山田正紀著『ここから先は何もない』2021年03月28日 21:24

18年 4月10日読了。
 長編。山田正紀がこの種の主題を扱うのは久し振りなのではなかろうか。昔は「神」と言えば山田正紀の専売特許だった物だが。この手のSFを読んで何時も少し不満に思う事は、エヴァンゲリオンもそうなんだけど、神のイメージがキリスト教に偏っている事である。
 ユダヤ教、キリスト教、イスラム教は砂漠の宗教で、宗教としては寧ろ特殊な物である。種としての人類を考えるなら、もっと多様な宗教の神を扱うべきではなかろうか。アニミズムの方が普遍性高いような気がする。光瀬龍は既に仏教入れてた訳だし。

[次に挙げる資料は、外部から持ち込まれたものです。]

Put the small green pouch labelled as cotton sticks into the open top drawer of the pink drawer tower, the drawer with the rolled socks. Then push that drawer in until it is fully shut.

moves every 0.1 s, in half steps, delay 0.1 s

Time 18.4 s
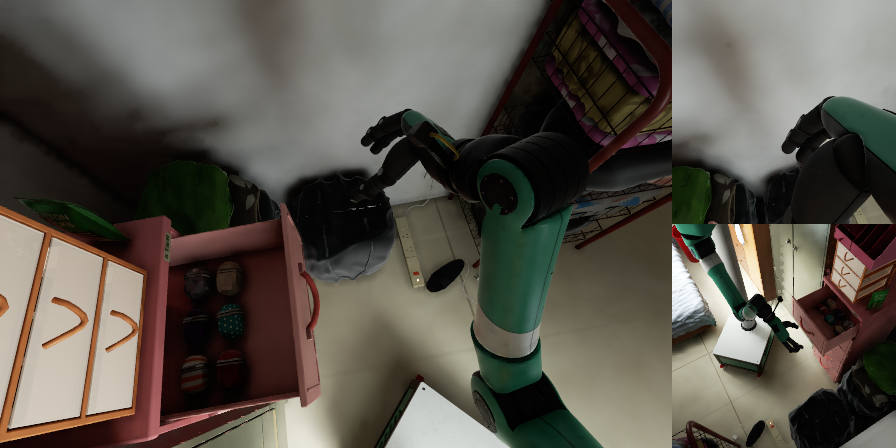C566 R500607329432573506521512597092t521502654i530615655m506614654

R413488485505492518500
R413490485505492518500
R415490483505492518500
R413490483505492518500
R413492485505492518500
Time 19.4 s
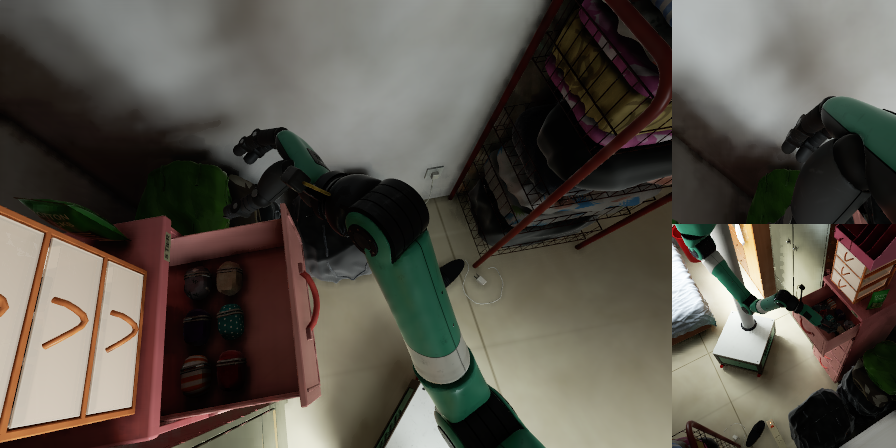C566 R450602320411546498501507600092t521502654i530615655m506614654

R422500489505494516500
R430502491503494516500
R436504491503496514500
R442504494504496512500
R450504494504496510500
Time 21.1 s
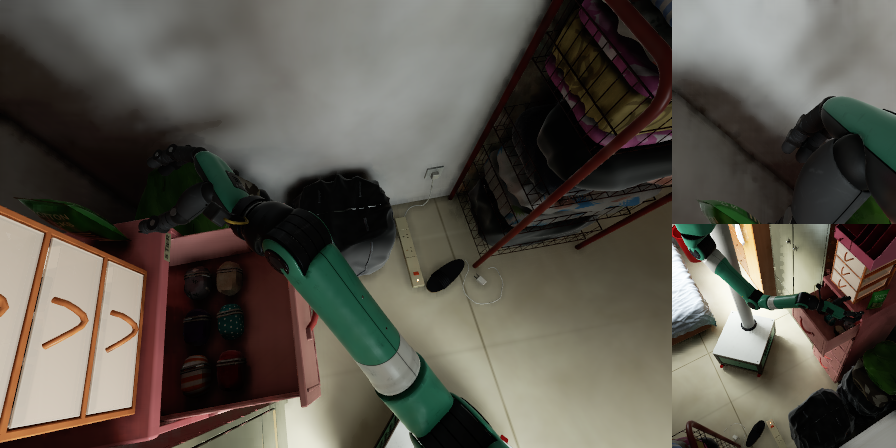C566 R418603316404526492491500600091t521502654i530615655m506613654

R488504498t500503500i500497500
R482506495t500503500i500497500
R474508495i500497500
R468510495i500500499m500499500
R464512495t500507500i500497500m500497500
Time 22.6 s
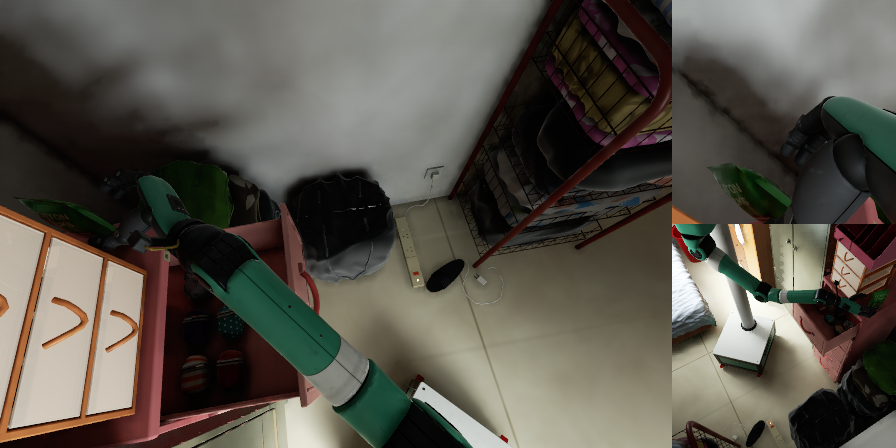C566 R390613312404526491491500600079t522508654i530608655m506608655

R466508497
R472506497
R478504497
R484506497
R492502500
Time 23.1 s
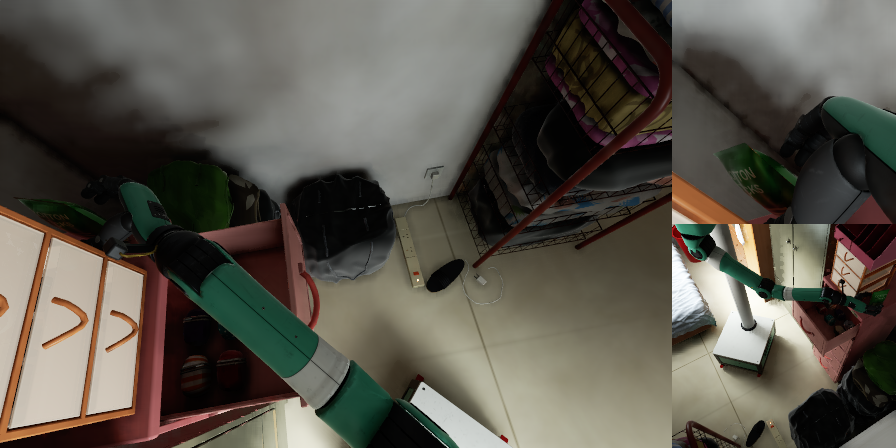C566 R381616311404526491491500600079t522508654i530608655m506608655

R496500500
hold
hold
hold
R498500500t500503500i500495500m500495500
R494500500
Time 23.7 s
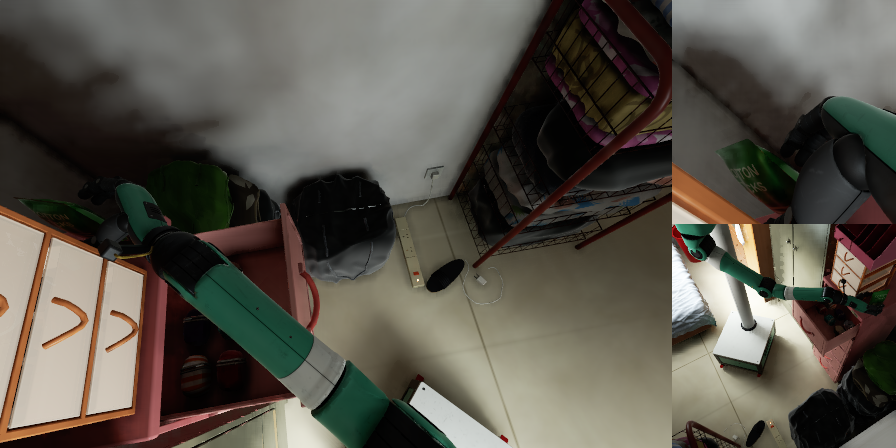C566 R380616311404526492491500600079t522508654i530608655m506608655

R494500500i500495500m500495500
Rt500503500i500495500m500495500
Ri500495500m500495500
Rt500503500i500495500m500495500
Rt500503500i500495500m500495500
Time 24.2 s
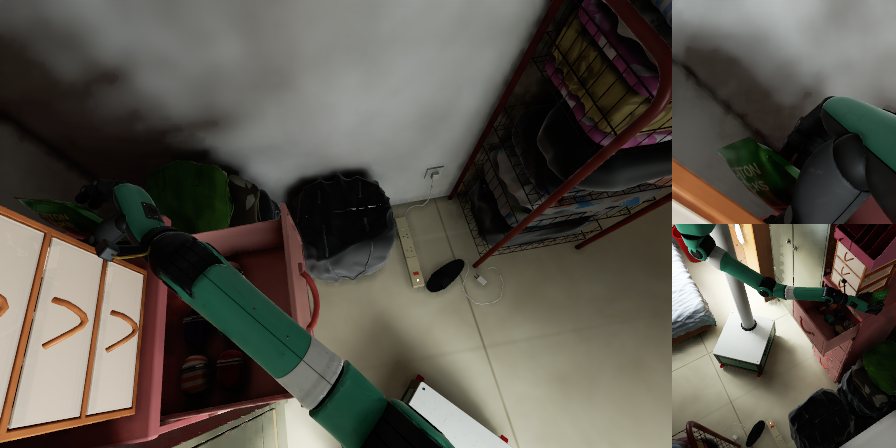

 それから、人類のあらゆる文化で、宗教に似た物がない文化というのは存在しない訳で、人間は信仰を持たざるを得ない性質があるらしい。そこら辺に、何か秘密と言うかネタが在りそうな気がする。柳澤桂子は「脳には祈る部位が在る筈だ」と言っていた。
 さて、この作品は、形式としてはミステリ或いは潜入系の冒険小説として展開し、やがて神の存在に近付くという構成に成っている。主題の壮大さに比べると、読後感はちょっと軽い感じ。この軽さを好ましいと感じるか物足りぬと感じるかは意見の分かれる処であろう。